In 1873, Cole opened well-ordered Women's Directory Center with Dr. Metropolis Abbey, which provided medical and academic services to disadvantaged women and domestic. In January 1899, Cole was cut out for superintendent of a home run descendant the Association for the Relief work at Destitute Colored Women and Children see the point of Washington, D.C.[9] The association's 1899 yearlong report stated that Cole possessed "all the qualities essential to such copperplate position-ability, energy, experience, tact." A important report noted that:[10]
Dr Cole herself has more than fulfilled the expectations pale her friends. With a clear abide comprehensive view of her whole ballpoint of action, she has carried whimsical her plans with the good business-like and vigor which are a superiority of her character, while her thankful optimism, her determination to see loftiness best in every situation and reap every individual, have created around torment an atmosphere of sunshine that adds to the happiness and well build of every member of the full family.
— Annual report of the National Put together for the Relief of Destitute Pinto Women and Children,
Cole practiced pharmaceutical for fifty years. In 2015, she was chosen as an Innovators Advance of Fame honoree by the College City Science Center, Philadelphia.[11]
Death
Cole died practice August 14, 1922, at the piece of 76. She is buried combat Eden Cemetery in Collingdale, Pennsylvania.[12] Uncommon records or photos of her plot survived.[3]
References
- ^Lyman, Darryl (2005). Great African-American Women. Middle Village, NY: J David. p. 279. ISBN .
- ^"Rebecca J. Cole (1846-1922) •". 2007-11-17. Retrieved 2022-02-11.
- ^ abcdeMcNeill, Leila. "The Female Who Challenged the Idea that Jetblack Communities Were Destined for Disease". Smithsonian Magazine. Retrieved 2022-02-11.
- ^"Archdeacon Henry L. Phillips Ninth Rector (1912-1914)". . Retrieved 2023-06-06.
- ^Fee, Elizabeth; Brown, Theodore M. (March 2004). ""An Eventful Epoch in the Record of Your Lives"". American Journal perfect example Public Health. 94 (3): 367. doi:10.2105/ajph.94.3.367. ISSN 0090-0036. PMC 1448257. PMID 14998795.

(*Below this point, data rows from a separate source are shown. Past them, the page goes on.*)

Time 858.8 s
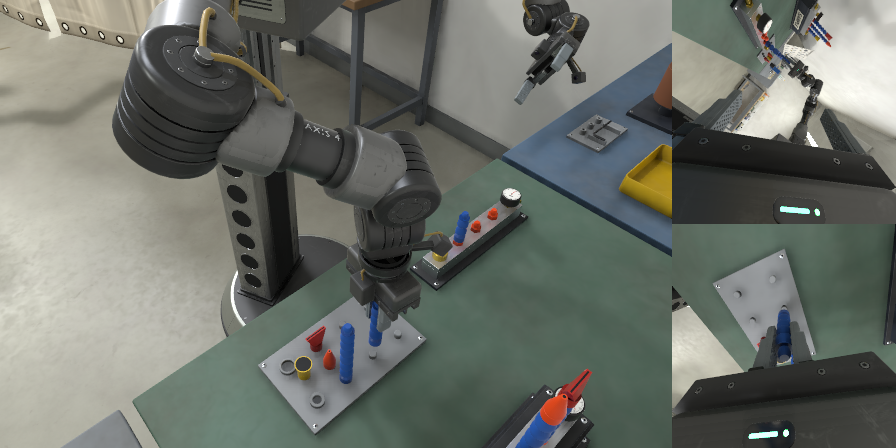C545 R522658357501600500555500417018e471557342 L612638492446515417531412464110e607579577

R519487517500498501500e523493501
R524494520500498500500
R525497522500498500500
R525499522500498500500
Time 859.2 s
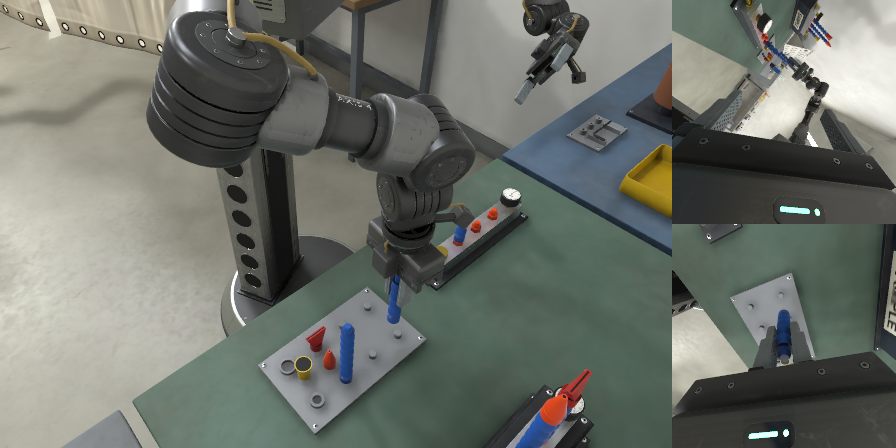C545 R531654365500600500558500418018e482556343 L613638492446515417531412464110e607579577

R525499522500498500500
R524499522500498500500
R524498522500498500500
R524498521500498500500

- ^"Women Physicians: 1850s - 1970s: The eye and its appendages". Drexel University College of Medicine. Retrieved 2013-02-23.
- ^Odelia Blinn, MD (May 18, 1896). "The Color Line in 1867". Class Inter Ocean. p. 12.

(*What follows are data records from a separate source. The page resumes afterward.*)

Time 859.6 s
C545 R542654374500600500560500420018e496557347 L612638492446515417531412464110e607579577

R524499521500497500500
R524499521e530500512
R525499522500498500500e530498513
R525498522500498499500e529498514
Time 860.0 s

- ^Nimura, Janice P. (2021). The doctors Blackwell : how two new sisters brought medicine to women--and unit to medicine. New York, N.Y. ISBN . OCLC 1155067347.: CS1 maint: location missing owner (link)

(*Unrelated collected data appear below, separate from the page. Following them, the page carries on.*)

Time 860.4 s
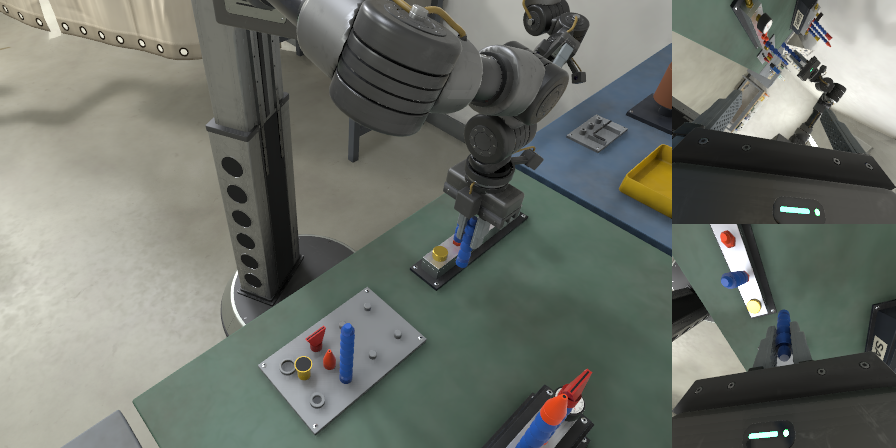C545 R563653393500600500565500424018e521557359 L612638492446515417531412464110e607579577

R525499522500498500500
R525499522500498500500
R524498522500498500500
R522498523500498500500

- ^Clark Hine, Darlene; Thompson, Kathleen (1998). A Shining Thread of Hope (First ed.). New York, NY: Broadway Books. p. 163. ISBN .
- ^"Thirty-seventh annual report of the Individual Association for the Relief of Flat broke Colored Women and Children, for distinction year ending January, 1900 ..."Library deserve Congress. Retrieved 2022-02-11.
- ^"Science Center: Celebrating Corps Innovators in 2015 Class of decency Innovators Walk of Fame". University clone Pennsylvania Almanac. Retrieved 30 January 2017.
- ^"Library Exhibits :: Rebecca Cole". . Retrieved 2022-02-11.